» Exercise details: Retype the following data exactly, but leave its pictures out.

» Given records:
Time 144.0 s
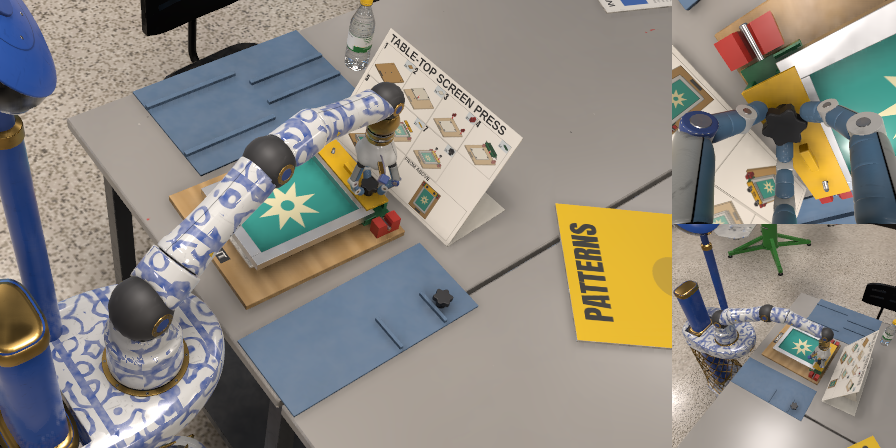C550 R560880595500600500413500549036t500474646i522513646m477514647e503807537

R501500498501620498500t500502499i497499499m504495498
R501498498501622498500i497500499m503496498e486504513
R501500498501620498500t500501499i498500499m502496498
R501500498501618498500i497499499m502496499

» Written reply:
Time 144.0 s
C550 R560880595500600500413500549036t500474646i522513646m477514647e503807537

R501500498501620498500t500502499i497499499m504495498
R501498498501622498500i497500499m503496498e486504513
R501500498501620498500t500501499i498500499m502496498
R501500498501618498500i497499499m502496499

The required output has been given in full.